Creative work is essential, not ‘an annoying obstacle’ 

Arguing in a recent blog post that people should “just say no to artificial intelligence in your creative pursuits, please, JFC, WTAF”, US author Chuck Wendig sums up his reasoning in four words: “art is about people”. 

By contrast, Wendig continues, works created by AI are not art. Instead, he says, they demonstrate how some people “fetishize ideas but dismiss the work”: 

“They’re the people who tell writers, ‘I’ll give you the idea, then you write it, and we’ll split the profits.’ For them, the vision is everything, and the work is just an annoying obstacle. But the WORK is everything. The work is how a thing happens, where it’s made, where skill is put to work. AI in creativity is for the people who have no skill, no work, no effort, no ethic. They just want to push a button.” 

I recently came across a YouTube video from an SEO marketer extolling the benefits of using AI to autopopulate blogs on a wide range of topics, including bonsai. There’s a real irony, I thought: using autoblogged and AI-generated resources to understand the art of bonsai – a practice developed over nearly 15 centuries that reflects deep thinking about things like proportion, asymmetry and the importance of making the art appear effortless and undesigned by human hands (hmmm). 

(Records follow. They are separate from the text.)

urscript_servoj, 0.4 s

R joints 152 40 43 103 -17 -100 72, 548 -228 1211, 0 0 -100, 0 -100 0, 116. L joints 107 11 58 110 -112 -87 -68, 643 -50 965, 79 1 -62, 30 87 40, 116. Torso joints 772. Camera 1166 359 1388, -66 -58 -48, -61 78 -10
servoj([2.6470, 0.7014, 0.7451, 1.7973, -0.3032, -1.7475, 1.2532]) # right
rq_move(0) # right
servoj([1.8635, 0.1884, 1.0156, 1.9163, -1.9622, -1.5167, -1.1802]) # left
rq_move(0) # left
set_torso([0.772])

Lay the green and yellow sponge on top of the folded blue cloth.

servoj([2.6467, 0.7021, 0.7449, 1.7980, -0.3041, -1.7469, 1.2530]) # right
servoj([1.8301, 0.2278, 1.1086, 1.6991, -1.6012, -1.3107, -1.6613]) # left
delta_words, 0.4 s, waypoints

Autoblogging is easy. Bonsai is hard. And the human skill required to make good bonsai look effortless is one reason that the art form has been revered and preserved for centuries. Autoblogging has a long way to go. 

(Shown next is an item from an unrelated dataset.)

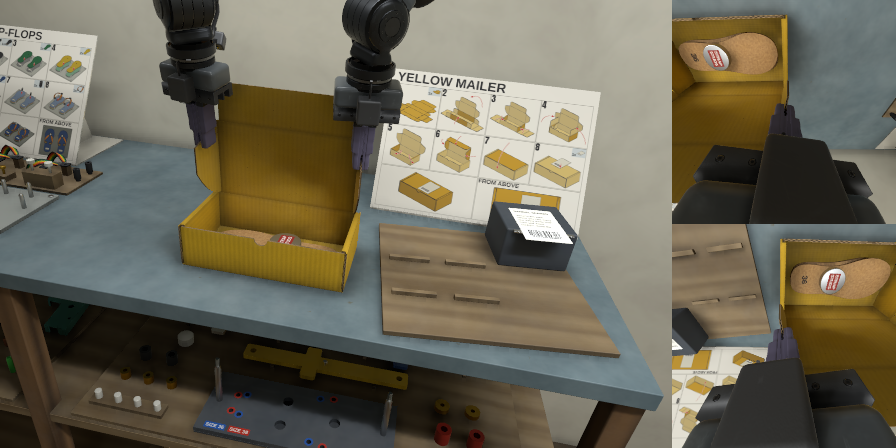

The complex processes behind a ‘simple’ blog post 

Consider how we work at Collective Content. The simple act of creating this blog and taking it from idea to published words involved much more than “pushing a button”. Note that our process will vary from project to project, depending on who’s working on it and their individual work preferences, but it will look something like this: 

  1. Inspired by Wendig’s blog post, we started thinking,What’s Collective Content’s spin on this? What do we have to say about the creative process and how we work? How do we approach the process of bringing clients’ ideas to life and satisfying their needs so they feel they’ve received a good end product that’s worth paying for?’
  1. Then came ‘marinating’ time. This involved thinking about the different angles we could take and the main message we want to convey to our audience. Refining these ideas involved going back to past articles or social media posts we’ve read, or Slack and email conversations we’ve had about similar topics. It meant writing lots of notes and visiting lots of different websites: Wendig’s blog, Google, IMDB, Wikipedia, Thesaurus.com, AP News, YouTube and more.
  1. After that, it was time to review notes and begin writing: Start with a possible opening sentence. Write a few more sentences. Take a break. Come back, decide the lead paragraph should say something else and start writing from a slightly different angle. Keep writing, refining the messages with our key audience in mind. Get up to a few hundred words, then take another break. Come back later, reread and revise some more. Finally, share with others on the Collective Content team for suggestions and edits.
  1. Based on that feedback, revise again, then ask the team for another review. Does the post make sense? Does it deliver on the desired message? Is it clean of factual errors, misspellings, typos, grammatical errors and colloquialisms that might not translate for a global English-speaking audience? Finally, save a clean copy and prepare to post on WordPress.
  1. Publishing the final blog involves more writing: Adding a title and keywords. Creating metadata and copy for social media. Finding an appropriate illustration, resizing as needed and adding information to credit the source. And, finally, hitting ‘Publish’.

That, clearly, is a lot more than “pushing a button”. 

Here at Collective Content, we don’t create bonsai. But we do apply the decades’ worth of skills and experience that our team has to the challenges of creating useful, readable and valuable content for humans working in the B2B space. We don’t use AI to do that – and we’ve established a policy that says we won’t. Because we understand that art – including the craft of effective communication for businesses – is about people.